General Secretary Manh said the relations would be strengthened in order to follow the motto of “Good neighbours, traditional friendship, long-term, sustainable and comprehensive cooperation” for the benefit of people of each country and for peace, stability, cooperation and development in the region.

General Secretary Manh congratulated the achievements of the CPP and Cambodian people in the building of peace and national harmony, socio-economic development, expansion of international relations and improvement of their country’s position at regional and international arenas.

He expressed his wish that under the leadership of King Norodom Sihamoni, the Senate, the National Assembly and the Royal Government, the Cambodian people would continue to obtain greater achievements in the process of building Cambodia into a peaceful, neutral, non-aligned and prosperous nation.

He asked the Cambodian delegation to convey his best regards to former King Norodom Sihanouk, the Queen-Mother, King Norodom Sihamoni, President Chea Sim, Deputy President Hun Sen, Honorary President Heng Samrin and other leaders of the CPP.
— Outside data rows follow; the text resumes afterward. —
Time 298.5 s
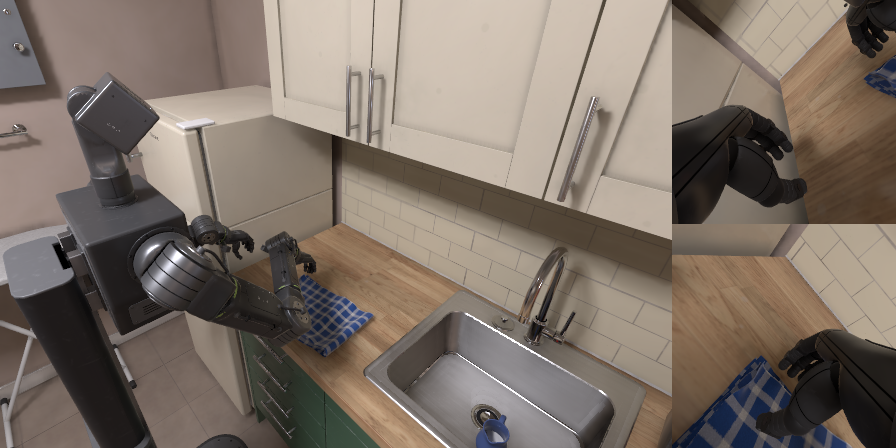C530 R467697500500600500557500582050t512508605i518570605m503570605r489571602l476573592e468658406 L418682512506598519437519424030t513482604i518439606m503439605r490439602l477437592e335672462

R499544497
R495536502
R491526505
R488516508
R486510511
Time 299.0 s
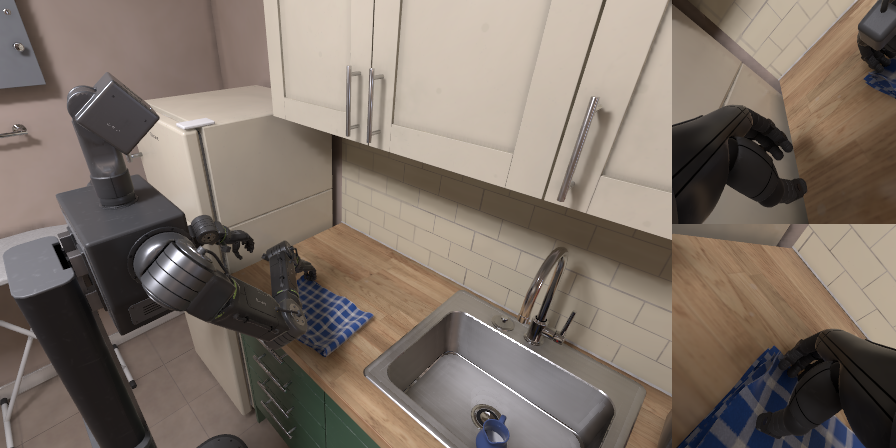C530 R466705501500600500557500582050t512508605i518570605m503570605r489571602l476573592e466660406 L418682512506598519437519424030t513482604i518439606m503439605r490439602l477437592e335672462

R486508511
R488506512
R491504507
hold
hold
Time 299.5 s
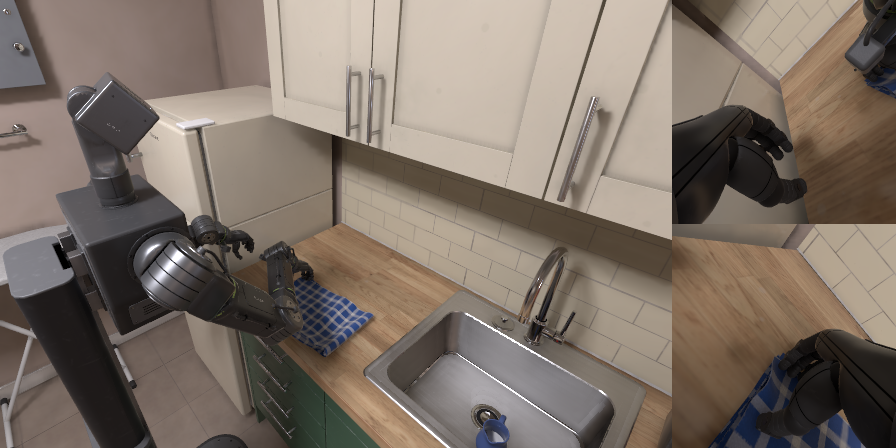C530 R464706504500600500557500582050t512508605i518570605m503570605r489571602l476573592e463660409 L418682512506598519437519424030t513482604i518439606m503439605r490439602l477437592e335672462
Nay Pena expressed his gratitude for the assistance the Vietnamese Party, State and people had lent to the Cambodian people during their struggle for national freedom, their escape from genocide and the current national construction.

The CPP official expressed his wish to further boost ties between the two parties and people in the future.

Earlier, a delegation of the Communist Party of Viet Nam (CPV) headed by politburo member Truong Vinh Trong held talks with the Cambodian delegation.

During the visit, the Cambodian guests had a working session with Nguyen Van Son, member of the CPV Central Committee and Chairman of the CPV Commission for External Affairs.